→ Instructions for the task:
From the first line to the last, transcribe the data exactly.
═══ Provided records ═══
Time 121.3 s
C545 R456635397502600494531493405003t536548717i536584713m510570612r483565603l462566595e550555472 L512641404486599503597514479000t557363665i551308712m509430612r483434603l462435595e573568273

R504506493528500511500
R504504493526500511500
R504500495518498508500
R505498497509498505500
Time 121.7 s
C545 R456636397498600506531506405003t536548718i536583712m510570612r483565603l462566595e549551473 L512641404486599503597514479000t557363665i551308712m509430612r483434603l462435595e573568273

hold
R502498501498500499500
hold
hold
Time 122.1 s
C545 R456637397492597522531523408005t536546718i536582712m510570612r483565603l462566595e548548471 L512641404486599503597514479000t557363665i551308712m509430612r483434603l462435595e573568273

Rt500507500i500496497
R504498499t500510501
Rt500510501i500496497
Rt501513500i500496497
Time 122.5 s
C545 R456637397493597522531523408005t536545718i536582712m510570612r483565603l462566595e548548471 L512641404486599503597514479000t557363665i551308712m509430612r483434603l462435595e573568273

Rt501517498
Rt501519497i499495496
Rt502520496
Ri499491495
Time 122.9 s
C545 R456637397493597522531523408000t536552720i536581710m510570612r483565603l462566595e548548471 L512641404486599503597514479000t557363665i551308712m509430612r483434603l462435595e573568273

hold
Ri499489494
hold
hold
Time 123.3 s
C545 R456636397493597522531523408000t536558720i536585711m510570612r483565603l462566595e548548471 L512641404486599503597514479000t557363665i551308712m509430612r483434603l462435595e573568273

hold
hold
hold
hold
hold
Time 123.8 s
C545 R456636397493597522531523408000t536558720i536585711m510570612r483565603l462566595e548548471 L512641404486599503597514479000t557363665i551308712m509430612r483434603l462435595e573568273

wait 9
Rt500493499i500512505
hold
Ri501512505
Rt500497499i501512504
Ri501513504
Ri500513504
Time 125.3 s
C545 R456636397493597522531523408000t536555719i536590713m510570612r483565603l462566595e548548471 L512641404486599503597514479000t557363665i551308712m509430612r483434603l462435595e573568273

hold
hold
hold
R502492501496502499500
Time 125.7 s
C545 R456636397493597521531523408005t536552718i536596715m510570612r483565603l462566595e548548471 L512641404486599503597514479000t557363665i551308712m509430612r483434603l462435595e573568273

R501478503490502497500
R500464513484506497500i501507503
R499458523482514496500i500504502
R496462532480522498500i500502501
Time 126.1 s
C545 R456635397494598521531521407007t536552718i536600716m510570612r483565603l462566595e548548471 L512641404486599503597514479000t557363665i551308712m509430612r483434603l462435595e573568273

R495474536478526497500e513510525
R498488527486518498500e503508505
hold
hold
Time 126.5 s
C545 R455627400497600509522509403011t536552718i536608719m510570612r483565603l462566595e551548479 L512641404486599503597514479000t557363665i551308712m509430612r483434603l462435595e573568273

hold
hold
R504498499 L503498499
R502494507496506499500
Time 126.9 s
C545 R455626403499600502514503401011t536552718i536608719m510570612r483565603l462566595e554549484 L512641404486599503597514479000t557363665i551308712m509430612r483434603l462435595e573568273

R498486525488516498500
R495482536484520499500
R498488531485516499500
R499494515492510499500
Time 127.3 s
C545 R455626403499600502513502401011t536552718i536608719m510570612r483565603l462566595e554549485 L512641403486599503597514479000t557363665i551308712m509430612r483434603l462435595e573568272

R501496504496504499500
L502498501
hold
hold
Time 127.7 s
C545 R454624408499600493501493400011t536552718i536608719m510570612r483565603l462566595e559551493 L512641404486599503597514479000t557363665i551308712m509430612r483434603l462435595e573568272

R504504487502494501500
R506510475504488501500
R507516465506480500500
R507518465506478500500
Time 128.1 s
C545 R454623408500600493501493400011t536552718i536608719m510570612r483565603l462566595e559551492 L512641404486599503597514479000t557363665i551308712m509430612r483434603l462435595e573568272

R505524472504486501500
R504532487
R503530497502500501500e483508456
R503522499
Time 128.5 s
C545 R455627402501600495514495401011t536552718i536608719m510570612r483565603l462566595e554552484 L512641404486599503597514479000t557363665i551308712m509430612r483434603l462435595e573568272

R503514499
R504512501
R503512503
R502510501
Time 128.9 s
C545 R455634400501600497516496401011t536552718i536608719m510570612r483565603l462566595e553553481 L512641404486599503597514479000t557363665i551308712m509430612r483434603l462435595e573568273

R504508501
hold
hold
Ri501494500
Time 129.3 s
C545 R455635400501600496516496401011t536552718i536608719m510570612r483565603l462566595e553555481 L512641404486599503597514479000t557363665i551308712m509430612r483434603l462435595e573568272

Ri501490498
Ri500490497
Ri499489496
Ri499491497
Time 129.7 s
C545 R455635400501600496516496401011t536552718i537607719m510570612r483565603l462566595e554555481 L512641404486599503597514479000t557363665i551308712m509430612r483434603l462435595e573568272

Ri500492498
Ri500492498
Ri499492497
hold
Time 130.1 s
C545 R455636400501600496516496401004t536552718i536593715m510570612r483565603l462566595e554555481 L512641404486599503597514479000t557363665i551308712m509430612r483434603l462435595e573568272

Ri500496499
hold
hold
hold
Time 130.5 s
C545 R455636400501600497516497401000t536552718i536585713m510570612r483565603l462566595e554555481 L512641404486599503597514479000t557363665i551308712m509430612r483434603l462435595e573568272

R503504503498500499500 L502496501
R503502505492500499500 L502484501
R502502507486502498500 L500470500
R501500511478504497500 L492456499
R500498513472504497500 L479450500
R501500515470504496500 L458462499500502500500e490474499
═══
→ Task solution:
Time 121.3 s
C545 R456635397502600494531493405003t536548717i536584713m510570612r483565603l462566595e550555472 L512641404486599503597514479000t557363665i551308712m509430612r483434603l462435595e573568273

R504506493528500511500
R504504493526500511500
R504500495518498508500
R505498497509498505500
Time 121.7 s
C545 R456636397498600506531506405003t536548718i536583712m510570612r483565603l462566595e549551473 L512641404486599503597514479000t557363665i551308712m509430612r483434603l462435595e573568273

hold
R502498501498500499500
hold
hold
Time 122.1 s
C545 R456637397492597522531523408005t536546718i536582712m510570612r483565603l462566595e548548471 L512641404486599503597514479000t557363665i551308712m509430612r483434603l462435595e573568273

Rt500507500i500496497
R504498499t500510501
Rt500510501i500496497
Rt501513500i500496497
Time 122.5 s
C545 R456637397493597522531523408005t536545718i536582712m510570612r483565603l462566595e548548471 L512641404486599503597514479000t557363665i551308712m509430612r483434603l462435595e573568273

Rt501517498
Rt501519497i499495496
Rt502520496
Ri499491495
Time 122.9 s
C545 R456637397493597522531523408000t536552720i536581710m510570612r483565603l462566595e548548471 L512641404486599503597514479000t557363665i551308712m509430612r483434603l462435595e573568273

hold
Ri499489494
hold
hold
Time 123.3 s
C545 R456636397493597522531523408000t536558720i536585711m510570612r483565603l462566595e548548471 L512641404486599503597514479000t557363665i551308712m509430612r483434603l462435595e573568273

hold
hold
hold
hold
hold
Time 123.8 s
C545 R456636397493597522531523408000t536558720i536585711m510570612r483565603l462566595e548548471 L512641404486599503597514479000t557363665i551308712m509430612r483434603l462435595e573568273

wait 9
Rt500493499i500512505
hold
Ri501512505
Rt500497499i501512504
Ri501513504
Ri500513504
Time 125.3 s
C545 R456636397493597522531523408000t536555719i536590713m510570612r483565603l462566595e548548471 L512641404486599503597514479000t557363665i551308712m509430612r483434603l462435595e573568273

hold
hold
hold
R502492501496502499500
Time 125.7 s
C545 R456636397493597521531523408005t536552718i536596715m510570612r483565603l462566595e548548471 L512641404486599503597514479000t557363665i551308712m509430612r483434603l462435595e573568273

R501478503490502497500
R500464513484506497500i501507503
R499458523482514496500i500504502
R496462532480522498500i500502501
Time 126.1 s
C545 R456635397494598521531521407007t536552718i536600716m510570612r483565603l462566595e548548471 L512641404486599503597514479000t557363665i551308712m509430612r483434603l462435595e573568273

R495474536478526497500e513510525
R498488527486518498500e503508505
hold
hold
Time 126.5 s
C545 R455627400497600509522509403011t536552718i536608719m510570612r483565603l462566595e551548479 L512641404486599503597514479000t557363665i551308712m509430612r483434603l462435595e573568273

hold
hold
R504498499 L503498499
R502494507496506499500
Time 126.9 s
C545 R455626403499600502514503401011t536552718i536608719m510570612r483565603l462566595e554549484 L512641404486599503597514479000t557363665i551308712m509430612r483434603l462435595e573568273

R498486525488516498500
R495482536484520499500
R498488531485516499500
R499494515492510499500
Time 127.3 s
C545 R455626403499600502513502401011t536552718i536608719m510570612r483565603l462566595e554549485 L512641403486599503597514479000t557363665i551308712m509430612r483434603l462435595e573568272

R501496504496504499500
L502498501
hold
hold
Time 127.7 s
C545 R454624408499600493501493400011t536552718i536608719m510570612r483565603l462566595e559551493 L512641404486599503597514479000t557363665i551308712m509430612r483434603l462435595e573568272

R504504487502494501500
R506510475504488501500
R507516465506480500500
R507518465506478500500
Time 128.1 s
C545 R454623408500600493501493400011t536552718i536608719m510570612r483565603l462566595e559551492 L512641404486599503597514479000t557363665i551308712m509430612r483434603l462435595e573568272

R505524472504486501500
R504532487
R503530497502500501500e483508456
R503522499
Time 128.5 s
C545 R455627402501600495514495401011t536552718i536608719m510570612r483565603l462566595e554552484 L512641404486599503597514479000t557363665i551308712m509430612r483434603l462435595e573568272

R503514499
R504512501
R503512503
R502510501
Time 128.9 s
C545 R455634400501600497516496401011t536552718i536608719m510570612r483565603l462566595e553553481 L512641404486599503597514479000t557363665i551308712m509430612r483434603l462435595e573568273

R504508501
hold
hold
Ri501494500
Time 129.3 s
C545 R455635400501600496516496401011t536552718i536608719m510570612r483565603l462566595e553555481 L512641404486599503597514479000t557363665i551308712m509430612r483434603l462435595e573568272

Ri501490498
Ri500490497
Ri499489496
Ri499491497
Time 129.7 s
C545 R455635400501600496516496401011t536552718i537607719m510570612r483565603l462566595e554555481 L512641404486599503597514479000t557363665i551308712m509430612r483434603l462435595e573568272

Ri500492498
Ri500492498
Ri499492497
hold
Time 130.1 s
C545 R455636400501600496516496401004t536552718i536593715m510570612r483565603l462566595e554555481 L512641404486599503597514479000t557363665i551308712m509430612r483434603l462435595e573568272

Ri500496499
hold
hold
hold
Time 130.5 s
C545 R455636400501600497516497401000t536552718i536585713m510570612r483565603l462566595e554555481 L512641404486599503597514479000t557363665i551308712m509430612r483434603l462435595e573568272

R503504503498500499500 L502496501
R503502505492500499500 L502484501
R502502507486502498500 L500470500
R501500511478504497500 L492456499
R500498513472504497500 L479450500
R501500515470504496500 L458462499500502500500e490474499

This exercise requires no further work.